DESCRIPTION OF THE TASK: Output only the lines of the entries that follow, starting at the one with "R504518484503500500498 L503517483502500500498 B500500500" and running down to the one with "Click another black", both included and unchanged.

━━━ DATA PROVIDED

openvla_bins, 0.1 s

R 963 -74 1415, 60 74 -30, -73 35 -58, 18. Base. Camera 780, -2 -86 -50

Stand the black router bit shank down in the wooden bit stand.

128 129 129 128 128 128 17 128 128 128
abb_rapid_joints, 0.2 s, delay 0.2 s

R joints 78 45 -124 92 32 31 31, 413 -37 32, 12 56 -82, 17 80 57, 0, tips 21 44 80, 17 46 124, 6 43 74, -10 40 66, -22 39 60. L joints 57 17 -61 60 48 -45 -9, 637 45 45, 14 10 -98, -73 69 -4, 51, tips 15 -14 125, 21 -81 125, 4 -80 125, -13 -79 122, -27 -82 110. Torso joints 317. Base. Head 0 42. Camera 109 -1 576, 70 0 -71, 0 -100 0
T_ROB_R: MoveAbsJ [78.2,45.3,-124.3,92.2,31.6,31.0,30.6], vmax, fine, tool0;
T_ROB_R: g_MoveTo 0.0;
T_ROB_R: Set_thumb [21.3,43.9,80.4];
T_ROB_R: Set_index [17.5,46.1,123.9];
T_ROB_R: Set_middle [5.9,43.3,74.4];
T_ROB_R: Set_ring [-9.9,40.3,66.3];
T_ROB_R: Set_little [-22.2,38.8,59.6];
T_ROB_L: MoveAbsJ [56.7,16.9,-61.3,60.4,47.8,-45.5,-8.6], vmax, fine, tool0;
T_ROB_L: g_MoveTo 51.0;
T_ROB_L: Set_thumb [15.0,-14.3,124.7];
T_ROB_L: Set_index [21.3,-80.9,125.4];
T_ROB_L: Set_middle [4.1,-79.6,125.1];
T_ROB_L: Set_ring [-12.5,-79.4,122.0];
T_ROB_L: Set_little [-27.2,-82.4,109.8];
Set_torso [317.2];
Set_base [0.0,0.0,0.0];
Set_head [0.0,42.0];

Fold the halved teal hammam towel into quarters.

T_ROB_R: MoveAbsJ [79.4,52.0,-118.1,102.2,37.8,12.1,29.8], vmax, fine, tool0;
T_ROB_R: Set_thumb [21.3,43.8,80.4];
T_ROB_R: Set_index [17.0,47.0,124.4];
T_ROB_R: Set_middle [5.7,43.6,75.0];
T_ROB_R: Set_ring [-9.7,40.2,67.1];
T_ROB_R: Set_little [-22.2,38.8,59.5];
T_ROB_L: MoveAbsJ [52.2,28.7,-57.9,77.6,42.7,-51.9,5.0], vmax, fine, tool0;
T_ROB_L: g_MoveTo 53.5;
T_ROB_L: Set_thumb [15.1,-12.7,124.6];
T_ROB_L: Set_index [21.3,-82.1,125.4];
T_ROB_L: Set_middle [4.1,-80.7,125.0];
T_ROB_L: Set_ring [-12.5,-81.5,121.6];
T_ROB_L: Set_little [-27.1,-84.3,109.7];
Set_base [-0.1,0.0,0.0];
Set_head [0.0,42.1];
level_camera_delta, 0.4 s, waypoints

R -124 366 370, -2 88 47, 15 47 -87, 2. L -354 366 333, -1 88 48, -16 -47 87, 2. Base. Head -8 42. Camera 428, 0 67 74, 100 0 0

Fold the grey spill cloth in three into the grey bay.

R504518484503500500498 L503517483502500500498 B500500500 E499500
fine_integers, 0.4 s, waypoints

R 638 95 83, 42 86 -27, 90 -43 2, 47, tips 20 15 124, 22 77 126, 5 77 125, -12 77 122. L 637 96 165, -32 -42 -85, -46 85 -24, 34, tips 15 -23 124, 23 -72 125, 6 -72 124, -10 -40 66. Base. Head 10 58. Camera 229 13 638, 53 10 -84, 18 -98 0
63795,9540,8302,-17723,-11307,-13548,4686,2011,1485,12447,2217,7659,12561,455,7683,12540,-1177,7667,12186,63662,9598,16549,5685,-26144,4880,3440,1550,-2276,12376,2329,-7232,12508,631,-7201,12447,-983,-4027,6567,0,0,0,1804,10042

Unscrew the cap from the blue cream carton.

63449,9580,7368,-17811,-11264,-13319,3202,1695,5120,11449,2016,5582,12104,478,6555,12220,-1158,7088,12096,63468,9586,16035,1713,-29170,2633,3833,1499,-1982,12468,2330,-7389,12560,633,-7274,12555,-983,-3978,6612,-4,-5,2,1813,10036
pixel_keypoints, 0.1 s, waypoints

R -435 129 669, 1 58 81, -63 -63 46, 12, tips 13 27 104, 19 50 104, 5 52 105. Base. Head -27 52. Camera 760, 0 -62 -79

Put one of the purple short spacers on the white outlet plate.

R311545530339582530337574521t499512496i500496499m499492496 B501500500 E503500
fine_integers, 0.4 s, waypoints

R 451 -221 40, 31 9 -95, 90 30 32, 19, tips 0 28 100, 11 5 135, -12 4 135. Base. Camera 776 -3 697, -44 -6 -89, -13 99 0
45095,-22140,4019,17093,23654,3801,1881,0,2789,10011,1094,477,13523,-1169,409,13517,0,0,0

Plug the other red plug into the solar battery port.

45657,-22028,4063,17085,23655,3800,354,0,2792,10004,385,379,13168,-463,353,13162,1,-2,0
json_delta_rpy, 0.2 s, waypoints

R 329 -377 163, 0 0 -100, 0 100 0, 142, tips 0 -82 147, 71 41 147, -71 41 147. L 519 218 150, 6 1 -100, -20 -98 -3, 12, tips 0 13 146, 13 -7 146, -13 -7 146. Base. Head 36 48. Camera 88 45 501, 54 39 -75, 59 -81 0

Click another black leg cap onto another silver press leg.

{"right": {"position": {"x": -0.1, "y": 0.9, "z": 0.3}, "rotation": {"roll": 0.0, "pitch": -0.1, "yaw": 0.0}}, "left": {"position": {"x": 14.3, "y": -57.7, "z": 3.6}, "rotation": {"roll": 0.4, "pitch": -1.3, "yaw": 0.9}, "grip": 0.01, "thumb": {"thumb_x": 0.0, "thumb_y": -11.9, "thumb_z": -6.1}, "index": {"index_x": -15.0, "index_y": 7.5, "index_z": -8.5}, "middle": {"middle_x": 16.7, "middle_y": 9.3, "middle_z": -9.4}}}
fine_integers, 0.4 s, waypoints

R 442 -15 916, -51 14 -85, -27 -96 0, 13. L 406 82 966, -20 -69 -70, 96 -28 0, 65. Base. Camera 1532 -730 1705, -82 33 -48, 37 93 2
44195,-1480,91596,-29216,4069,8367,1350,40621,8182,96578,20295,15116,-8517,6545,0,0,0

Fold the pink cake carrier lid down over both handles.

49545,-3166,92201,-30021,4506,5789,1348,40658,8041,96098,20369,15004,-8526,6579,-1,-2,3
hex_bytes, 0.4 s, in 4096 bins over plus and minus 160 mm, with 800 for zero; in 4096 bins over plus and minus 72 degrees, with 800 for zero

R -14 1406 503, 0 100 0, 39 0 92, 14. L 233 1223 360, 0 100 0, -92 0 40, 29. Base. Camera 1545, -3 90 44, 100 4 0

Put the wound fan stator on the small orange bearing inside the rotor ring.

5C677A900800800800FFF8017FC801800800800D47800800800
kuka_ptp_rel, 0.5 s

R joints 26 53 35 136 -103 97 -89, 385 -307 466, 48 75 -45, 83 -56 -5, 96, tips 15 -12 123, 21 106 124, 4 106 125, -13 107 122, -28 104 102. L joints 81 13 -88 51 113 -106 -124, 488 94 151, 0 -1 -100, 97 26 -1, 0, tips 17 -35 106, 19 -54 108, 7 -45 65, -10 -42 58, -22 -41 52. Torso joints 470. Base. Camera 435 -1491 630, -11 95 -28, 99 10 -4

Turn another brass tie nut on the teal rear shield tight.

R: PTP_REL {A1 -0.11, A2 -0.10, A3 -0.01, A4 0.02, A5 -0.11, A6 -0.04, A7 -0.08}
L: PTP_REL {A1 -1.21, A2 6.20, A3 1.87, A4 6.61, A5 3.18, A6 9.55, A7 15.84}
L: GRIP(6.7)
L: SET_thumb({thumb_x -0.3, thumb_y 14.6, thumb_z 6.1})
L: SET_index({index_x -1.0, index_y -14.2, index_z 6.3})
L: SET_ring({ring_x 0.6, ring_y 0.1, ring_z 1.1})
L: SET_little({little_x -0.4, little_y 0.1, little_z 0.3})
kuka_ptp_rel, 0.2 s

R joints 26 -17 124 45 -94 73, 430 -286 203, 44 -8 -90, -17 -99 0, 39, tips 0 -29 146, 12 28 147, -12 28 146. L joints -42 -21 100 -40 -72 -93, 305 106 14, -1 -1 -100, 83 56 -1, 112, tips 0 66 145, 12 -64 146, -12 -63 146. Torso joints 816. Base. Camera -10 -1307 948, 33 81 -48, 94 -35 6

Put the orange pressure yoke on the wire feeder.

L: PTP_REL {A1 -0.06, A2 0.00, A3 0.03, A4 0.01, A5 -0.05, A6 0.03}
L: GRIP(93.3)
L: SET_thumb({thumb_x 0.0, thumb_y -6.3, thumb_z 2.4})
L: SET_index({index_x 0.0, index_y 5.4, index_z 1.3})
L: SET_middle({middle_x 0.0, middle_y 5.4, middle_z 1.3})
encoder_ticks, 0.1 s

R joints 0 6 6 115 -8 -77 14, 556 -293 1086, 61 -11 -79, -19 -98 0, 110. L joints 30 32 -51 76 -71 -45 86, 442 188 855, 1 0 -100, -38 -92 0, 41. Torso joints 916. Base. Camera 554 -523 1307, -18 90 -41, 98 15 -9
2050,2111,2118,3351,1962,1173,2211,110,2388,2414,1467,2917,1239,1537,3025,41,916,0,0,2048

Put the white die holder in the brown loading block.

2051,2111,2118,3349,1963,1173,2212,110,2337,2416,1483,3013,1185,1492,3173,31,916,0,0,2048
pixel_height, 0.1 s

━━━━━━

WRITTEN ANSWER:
R504518484503500500498 L503517483502500500498 B500500500 E499500
fine_integers, 0.4 s, waypoints

R 638 95 83, 42 86 -27, 90 -43 2, 47, tips 20 15 124, 22 77 126, 5 77 125, -12 77 122. L 637 96 165, -32 -42 -85, -46 85 -24, 34, tips 15 -23 124, 23 -72 125, 6 -72 124, -10 -40 66. Base. Head 10 58. Camera 229 13 638, 53 10 -84, 18 -98 0
63795,9540,8302,-17723,-11307,-13548,4686,2011,1485,12447,2217,7659,12561,455,7683,12540,-1177,7667,12186,63662,9598,16549,5685,-26144,4880,3440,1550,-2276,12376,2329,-7232,12508,631,-7201,12447,-983,-4027,6567,0,0,0,1804,10042

Unscrew the cap from the blue cream carton.

63449,9580,7368,-17811,-11264,-13319,3202,1695,5120,11449,2016,5582,12104,478,6555,12220,-1158,7088,12096,63468,9586,16035,1713,-29170,2633,3833,1499,-1982,12468,2330,-7389,12560,633,-7274,12555,-983,-3978,6612,-4,-5,2,1813,10036
pixel_keypoints, 0.1 s, waypoints

R -435 129 669, 1 58 81, -63 -63 46, 12, tips 13 27 104, 19 50 104, 5 52 105. Base. Head -27 52. Camera 760, 0 -62 -79

Put one of the purple short spacers on the white outlet plate.

R311545530339582530337574521t499512496i500496499m499492496 B501500500 E503500
fine_integers, 0.4 s, waypoints

R 451 -221 40, 31 9 -95, 90 30 32, 19, tips 0 28 100, 11 5 135, -12 4 135. Base. Camera 776 -3 697, -44 -6 -89, -13 99 0
45095,-22140,4019,17093,23654,3801,1881,0,2789,10011,1094,477,13523,-1169,409,13517,0,0,0

Plug the other red plug into the solar battery port.

45657,-22028,4063,17085,23655,3800,354,0,2792,10004,385,379,13168,-463,353,13162,1,-2,0
json_delta_rpy, 0.2 s, waypoints

R 329 -377 163, 0 0 -100, 0 100 0, 142, tips 0 -82 147, 71 41 147, -71 41 147. L 519 218 150, 6 1 -100, -20 -98 -3, 12, tips 0 13 146, 13 -7 146, -13 -7 146. Base. Head 36 48. Camera 88 45 501, 54 39 -75, 59 -81 0

Click another black leg cap onto another silver press leg.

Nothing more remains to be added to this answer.